Assuming I understand what your mistake is, let me first make the following point.
Spivak is not saying that: if $x_0 \in \Bbb R$ satisfies $\alpha - \delta < x_0 < \alpha$, then $x_0 \in A$.
In fact, that statement would really be false.
What Spivak really is saying is that: Given any $\delta > 0$, there exists some $x_0 \in A$ such that $\alpha - \delta < x_0 < \alpha$.
This can be seen as follows:
Since $\delta > 0$, we have that $\alpha - \delta < \alpha$.
Since $\alpha$ is the least upper bound of $A$, we must have that $\alpha - \delta$ is not an upper bound of $A$.
What that means is that there exists $x_0 \in A$ such that $\alpha - \delta < x_0$.
Finally, since $x_0 \in A$, we must have that $x_0 \le \alpha$.

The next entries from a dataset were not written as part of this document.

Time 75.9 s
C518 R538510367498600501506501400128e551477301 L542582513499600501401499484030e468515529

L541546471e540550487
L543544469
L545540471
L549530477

However, he has given a strict inequality, so you should be able to argue that you can actually choose $x_0 \neq \alpha$. (For this, you would need more properties about $A$. It will not just follow from the definition of least upper bound.)
Showing that $x_0 \neq\alpha$:
We do this by showing that $\alpha\notin A$. (Since we already know that $x_0 \in A$, this would give us that $x_0 \neq \alpha$.)
To see this, suppose that $\alpha \in A$. In this case, we have that $f$ is negative on $[a, \alpha]$. Moreover, by Theorem 6-3 (as quoted in the question), we see that there exists $\delta > 0$ such that $$f(x) < 0\quad\text{for all } \alpha - \delta < x < \alpha + \delta.$$ Moreover, since $\alpha < b$, we can choose $\delta$ small enough such that $\alpha + \delta < b$.
In particular, we have that $f(x) < 0$ for all $x \in \left[\alpha, \alpha + \frac{1}{2}\delta\right]$. Since $f$ is already negative on $[a, \alpha]$ (by assumption), we now see that $$f(x) < 0 \text{ for all } x \in \left[a, \alpha+\frac{1}{2}\delta\right].$$ Since $\alpha+\frac{1}{2}\delta < b$, we see that $\alpha+\frac{1}{2}\delta \in A$.
This contradicts that $\alpha$ is an upper bound since $\alpha < \alpha+\frac{1}{2}\delta$.